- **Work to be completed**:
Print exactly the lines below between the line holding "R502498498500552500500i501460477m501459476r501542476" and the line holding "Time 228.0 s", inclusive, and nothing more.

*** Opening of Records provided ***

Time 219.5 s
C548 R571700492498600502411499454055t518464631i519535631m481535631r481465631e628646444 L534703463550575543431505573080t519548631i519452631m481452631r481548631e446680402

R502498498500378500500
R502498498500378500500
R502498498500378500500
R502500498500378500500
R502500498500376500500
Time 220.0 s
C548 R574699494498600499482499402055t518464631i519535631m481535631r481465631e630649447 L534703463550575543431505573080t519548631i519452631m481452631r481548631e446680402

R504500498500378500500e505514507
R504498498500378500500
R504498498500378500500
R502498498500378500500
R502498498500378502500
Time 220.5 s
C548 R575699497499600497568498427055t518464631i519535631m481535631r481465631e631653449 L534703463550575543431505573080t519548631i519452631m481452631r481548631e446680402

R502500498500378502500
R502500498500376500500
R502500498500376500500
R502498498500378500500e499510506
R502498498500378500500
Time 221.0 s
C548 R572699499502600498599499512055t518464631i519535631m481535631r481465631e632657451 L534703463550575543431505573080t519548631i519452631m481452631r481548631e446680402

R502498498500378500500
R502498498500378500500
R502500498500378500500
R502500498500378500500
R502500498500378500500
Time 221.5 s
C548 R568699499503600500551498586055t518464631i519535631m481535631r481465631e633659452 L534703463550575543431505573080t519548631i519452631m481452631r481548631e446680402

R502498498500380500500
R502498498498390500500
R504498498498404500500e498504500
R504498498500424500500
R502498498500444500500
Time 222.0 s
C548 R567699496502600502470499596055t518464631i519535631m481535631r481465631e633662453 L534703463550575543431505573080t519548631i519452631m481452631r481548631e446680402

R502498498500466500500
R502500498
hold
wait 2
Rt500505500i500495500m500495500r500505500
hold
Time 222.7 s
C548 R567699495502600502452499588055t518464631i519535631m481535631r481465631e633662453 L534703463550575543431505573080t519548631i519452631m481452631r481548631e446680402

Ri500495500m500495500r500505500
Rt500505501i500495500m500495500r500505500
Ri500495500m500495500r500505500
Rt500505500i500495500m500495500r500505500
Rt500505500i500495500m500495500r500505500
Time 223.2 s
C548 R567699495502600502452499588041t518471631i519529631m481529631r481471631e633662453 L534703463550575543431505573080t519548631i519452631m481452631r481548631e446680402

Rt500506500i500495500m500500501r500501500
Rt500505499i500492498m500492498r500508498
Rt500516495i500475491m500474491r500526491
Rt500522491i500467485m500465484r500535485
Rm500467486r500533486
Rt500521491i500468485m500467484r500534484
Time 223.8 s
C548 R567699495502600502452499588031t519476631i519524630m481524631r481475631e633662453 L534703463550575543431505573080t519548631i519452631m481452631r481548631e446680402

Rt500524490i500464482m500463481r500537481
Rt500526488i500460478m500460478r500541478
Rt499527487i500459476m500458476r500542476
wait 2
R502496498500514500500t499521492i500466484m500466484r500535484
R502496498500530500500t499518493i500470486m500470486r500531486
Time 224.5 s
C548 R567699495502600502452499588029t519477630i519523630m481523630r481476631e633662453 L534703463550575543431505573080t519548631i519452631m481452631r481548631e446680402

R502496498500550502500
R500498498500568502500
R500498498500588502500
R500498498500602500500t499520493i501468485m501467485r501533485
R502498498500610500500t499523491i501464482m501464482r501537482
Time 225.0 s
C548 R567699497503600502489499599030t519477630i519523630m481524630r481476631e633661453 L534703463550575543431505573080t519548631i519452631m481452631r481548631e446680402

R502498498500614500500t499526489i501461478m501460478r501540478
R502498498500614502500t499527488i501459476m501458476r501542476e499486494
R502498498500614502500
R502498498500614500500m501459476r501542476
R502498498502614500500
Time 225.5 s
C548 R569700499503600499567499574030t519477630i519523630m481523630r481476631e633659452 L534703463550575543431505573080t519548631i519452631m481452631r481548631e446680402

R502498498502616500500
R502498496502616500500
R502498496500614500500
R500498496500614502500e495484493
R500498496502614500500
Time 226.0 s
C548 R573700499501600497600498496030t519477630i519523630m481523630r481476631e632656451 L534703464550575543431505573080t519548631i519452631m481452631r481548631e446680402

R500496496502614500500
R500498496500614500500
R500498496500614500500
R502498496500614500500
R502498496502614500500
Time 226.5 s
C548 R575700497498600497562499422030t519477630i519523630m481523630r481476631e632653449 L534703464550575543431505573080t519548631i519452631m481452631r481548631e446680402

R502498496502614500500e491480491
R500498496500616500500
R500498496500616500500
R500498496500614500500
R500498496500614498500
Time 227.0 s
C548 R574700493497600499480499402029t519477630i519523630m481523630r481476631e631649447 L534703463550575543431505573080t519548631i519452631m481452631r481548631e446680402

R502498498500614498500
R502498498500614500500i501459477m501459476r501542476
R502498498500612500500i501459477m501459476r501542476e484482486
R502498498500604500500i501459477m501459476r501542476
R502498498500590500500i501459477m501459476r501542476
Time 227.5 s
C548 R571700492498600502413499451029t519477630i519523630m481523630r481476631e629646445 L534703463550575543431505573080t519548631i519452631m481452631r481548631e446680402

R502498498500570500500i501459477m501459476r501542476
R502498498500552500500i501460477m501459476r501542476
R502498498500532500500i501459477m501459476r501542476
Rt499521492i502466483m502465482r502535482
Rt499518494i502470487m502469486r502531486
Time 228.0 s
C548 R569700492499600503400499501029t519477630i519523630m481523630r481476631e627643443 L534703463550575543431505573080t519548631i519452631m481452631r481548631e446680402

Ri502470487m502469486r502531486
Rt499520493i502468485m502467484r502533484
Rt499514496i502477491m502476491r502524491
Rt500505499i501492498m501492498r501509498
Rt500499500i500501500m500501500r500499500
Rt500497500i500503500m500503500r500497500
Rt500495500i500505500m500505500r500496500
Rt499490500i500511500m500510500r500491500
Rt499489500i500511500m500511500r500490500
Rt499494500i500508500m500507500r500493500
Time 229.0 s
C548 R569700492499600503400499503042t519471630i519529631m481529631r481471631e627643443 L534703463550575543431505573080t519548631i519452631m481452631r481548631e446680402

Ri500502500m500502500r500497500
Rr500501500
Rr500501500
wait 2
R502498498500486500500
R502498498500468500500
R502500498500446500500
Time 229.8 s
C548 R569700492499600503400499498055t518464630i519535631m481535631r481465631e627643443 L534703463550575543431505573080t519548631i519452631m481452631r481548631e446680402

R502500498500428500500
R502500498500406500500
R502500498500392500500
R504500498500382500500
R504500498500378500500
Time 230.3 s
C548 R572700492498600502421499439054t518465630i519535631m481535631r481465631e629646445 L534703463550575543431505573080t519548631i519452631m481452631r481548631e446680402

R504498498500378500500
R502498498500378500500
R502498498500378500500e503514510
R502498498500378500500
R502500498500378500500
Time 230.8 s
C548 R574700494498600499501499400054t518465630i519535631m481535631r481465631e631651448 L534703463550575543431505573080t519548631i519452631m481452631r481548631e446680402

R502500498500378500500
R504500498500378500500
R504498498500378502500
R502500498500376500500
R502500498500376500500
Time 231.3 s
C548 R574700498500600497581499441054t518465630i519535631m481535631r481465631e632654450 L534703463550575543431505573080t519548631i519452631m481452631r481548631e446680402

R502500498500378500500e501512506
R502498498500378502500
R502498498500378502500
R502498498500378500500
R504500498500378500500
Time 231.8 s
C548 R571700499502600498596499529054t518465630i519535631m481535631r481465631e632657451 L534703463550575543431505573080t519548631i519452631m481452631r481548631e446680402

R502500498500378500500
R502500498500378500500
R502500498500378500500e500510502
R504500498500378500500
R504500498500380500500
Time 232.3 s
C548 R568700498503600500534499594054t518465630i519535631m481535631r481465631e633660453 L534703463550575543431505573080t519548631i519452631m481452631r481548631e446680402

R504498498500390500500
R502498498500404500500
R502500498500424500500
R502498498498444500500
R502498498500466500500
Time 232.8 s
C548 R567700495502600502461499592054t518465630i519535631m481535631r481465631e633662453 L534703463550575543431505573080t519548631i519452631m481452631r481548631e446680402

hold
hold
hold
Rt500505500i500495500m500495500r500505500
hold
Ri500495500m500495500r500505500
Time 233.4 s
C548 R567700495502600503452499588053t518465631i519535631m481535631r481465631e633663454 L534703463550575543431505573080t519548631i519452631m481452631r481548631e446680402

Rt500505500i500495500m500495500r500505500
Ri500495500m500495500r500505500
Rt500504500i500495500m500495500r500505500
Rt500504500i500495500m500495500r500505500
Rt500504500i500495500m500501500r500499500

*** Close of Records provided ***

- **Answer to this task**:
R502498498500552500500i501460477m501459476r501542476
R502498498500532500500i501459477m501459476r501542476
Rt499521492i502466483m502465482r502535482
Rt499518494i502470487m502469486r502531486
Time 228.0 s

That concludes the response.